Subtitle: Theologische en religiewetenschappelijke overwegingen bij urbanisatie
Author(s): DE HAARDT, Maaike
Journal: Tijdschrift voor Theologie
Volume: 51    Issue: 4   Date: 2011   
Pages: 352-370
DOI: 10.2143/TVT.51.4.3203395

Abstract :
This exploratory study focuses on the meaning and import of what theology and religious studies have to say about the city. Half of the world’s population lives in cities. Cities are growing throughout the world. Complex as it may be, a city offers people more perspective and greater opportunity to survive. This article issues a call to overcome the long-standing cultural, philosophical and theological aversion to the city.
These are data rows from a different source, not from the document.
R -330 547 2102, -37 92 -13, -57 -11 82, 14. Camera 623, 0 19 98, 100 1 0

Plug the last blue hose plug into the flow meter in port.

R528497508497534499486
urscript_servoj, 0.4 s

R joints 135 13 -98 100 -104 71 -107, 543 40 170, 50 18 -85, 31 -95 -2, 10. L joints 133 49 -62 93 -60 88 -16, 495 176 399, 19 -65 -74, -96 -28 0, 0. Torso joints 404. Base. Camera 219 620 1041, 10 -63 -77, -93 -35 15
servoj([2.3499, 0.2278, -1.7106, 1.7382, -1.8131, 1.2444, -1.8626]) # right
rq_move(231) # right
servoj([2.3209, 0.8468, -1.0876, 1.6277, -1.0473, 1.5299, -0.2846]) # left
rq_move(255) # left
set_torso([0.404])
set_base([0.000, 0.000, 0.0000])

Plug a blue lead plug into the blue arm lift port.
It does so against the background of an interest in the prospect that everyday life offers as a locus for reflecting on concepts central to theology and religious studies (among which are God, the divine, the holy and/or the sacred) and for reflection on where or how we are to discover or detect the presence of the divine, the holy. The article draws upon a recent perspective, used in cultural sciences, in which place and space are important analytical terms. As critical approach, it focuses on the constructive and meaningful character of space and place. Actual space and place join time and history in determining social reality, identity and social processes. This spatial turn is an approach that is gaining territory in theology and religious studies where it is being used to reflect on religion in the city. This article presents these various points of view and approaches extensively, also in their gender-specific dimensions, and ultimately combines them to investigate the religious meaning of the city. The work of urban geographer Edward Soja and, via him that of French philosopher Henri Lefebvre shape this article’s heuristic framework. A trialogue between first, second and third space permits us to trace the city’s various dimensions, including the religious. It becomes clear that theologians and scholars of religious studies need to take the city seriously as contemporary locus and to overcome the cultural anti-urbanism that has penetrated so deeply into its view of the holy. It is demonstrated that this interdisciplinary approach to the city can lead to new and challenging questions regarding the aforementioned central concepts in theology and religious studies. It then becomes feasible to speak of the city as a place of divine presence or as a holy place, without denying its profane character.